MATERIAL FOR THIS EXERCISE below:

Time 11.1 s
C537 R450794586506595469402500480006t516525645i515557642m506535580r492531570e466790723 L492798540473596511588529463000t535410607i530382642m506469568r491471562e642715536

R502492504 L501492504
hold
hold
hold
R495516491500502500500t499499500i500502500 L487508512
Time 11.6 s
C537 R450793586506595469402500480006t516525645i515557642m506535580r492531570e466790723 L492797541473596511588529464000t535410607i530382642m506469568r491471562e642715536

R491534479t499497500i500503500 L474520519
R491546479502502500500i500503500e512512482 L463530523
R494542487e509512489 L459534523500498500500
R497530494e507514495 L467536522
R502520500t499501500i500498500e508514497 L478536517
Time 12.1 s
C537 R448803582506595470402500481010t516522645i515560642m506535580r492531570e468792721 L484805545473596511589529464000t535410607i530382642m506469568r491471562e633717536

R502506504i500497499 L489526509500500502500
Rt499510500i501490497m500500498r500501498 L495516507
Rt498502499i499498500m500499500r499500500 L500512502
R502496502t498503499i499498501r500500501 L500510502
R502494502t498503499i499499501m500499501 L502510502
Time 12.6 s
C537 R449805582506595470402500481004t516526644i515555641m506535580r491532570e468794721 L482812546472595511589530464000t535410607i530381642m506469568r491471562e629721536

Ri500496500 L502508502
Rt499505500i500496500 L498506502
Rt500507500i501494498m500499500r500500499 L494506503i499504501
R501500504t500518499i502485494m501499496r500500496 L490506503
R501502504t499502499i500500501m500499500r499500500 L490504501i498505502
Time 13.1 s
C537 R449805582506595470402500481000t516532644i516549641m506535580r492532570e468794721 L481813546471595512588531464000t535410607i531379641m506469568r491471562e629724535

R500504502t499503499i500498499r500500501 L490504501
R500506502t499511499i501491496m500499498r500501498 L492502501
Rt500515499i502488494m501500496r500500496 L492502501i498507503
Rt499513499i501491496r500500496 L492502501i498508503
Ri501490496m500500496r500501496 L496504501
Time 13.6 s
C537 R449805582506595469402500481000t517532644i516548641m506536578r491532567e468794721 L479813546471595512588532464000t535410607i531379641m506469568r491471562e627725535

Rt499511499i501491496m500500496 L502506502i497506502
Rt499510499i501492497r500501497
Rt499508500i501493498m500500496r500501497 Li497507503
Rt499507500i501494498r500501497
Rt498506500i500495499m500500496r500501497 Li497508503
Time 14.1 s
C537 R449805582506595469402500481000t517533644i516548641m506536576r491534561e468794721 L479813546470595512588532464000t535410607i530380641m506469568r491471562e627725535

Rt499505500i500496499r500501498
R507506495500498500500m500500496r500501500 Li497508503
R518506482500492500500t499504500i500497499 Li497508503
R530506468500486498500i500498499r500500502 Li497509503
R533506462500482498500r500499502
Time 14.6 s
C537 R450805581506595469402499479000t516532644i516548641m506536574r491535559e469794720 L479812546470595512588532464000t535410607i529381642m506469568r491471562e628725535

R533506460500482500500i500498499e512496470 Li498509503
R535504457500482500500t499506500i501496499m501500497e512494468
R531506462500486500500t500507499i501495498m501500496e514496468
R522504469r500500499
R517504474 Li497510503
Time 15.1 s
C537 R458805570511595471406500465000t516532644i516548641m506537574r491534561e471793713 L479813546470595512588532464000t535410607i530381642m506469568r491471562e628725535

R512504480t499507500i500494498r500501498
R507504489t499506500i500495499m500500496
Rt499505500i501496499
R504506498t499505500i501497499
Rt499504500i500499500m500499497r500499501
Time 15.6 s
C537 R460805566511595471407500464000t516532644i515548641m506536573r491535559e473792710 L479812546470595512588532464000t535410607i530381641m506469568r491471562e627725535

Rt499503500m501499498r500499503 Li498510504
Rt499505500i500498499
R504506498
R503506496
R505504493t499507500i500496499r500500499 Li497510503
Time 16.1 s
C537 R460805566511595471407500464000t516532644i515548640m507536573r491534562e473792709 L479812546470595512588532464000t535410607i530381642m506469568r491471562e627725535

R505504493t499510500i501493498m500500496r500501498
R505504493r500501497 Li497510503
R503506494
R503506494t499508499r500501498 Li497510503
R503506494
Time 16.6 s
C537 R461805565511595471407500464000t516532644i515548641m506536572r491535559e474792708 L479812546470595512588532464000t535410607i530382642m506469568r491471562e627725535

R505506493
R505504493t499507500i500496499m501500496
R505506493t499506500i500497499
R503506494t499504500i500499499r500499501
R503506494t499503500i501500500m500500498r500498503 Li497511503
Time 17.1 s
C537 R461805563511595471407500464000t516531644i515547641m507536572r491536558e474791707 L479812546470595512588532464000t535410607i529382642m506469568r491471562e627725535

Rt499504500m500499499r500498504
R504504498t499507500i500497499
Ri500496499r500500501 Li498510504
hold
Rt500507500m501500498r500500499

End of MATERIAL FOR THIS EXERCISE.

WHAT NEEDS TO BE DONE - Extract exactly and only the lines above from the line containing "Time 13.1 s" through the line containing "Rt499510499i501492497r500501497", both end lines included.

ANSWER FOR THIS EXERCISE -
Time 13.1 s
C537 R449805582506595470402500481000t516532644i516549641m506535580r492532570e468794721 L481813546471595512588531464000t535410607i531379641m506469568r491471562e629724535

R500504502t499503499i500498499r500500501 L490504501
R500506502t499511499i501491496m500499498r500501498 L492502501
Rt500515499i502488494m501500496r500500496 L492502501i498507503
Rt499513499i501491496r500500496 L492502501i498508503
Ri501490496m500500496r500501496 L496504501
Time 13.6 s
C537 R449805582506595469402500481000t517532644i516548641m506536578r491532567e468794721 L479813546471595512588532464000t535410607i531379641m506469568r491471562e627725535

Rt499511499i501491496m500500496 L502506502i497506502
Rt499510499i501492497r500501497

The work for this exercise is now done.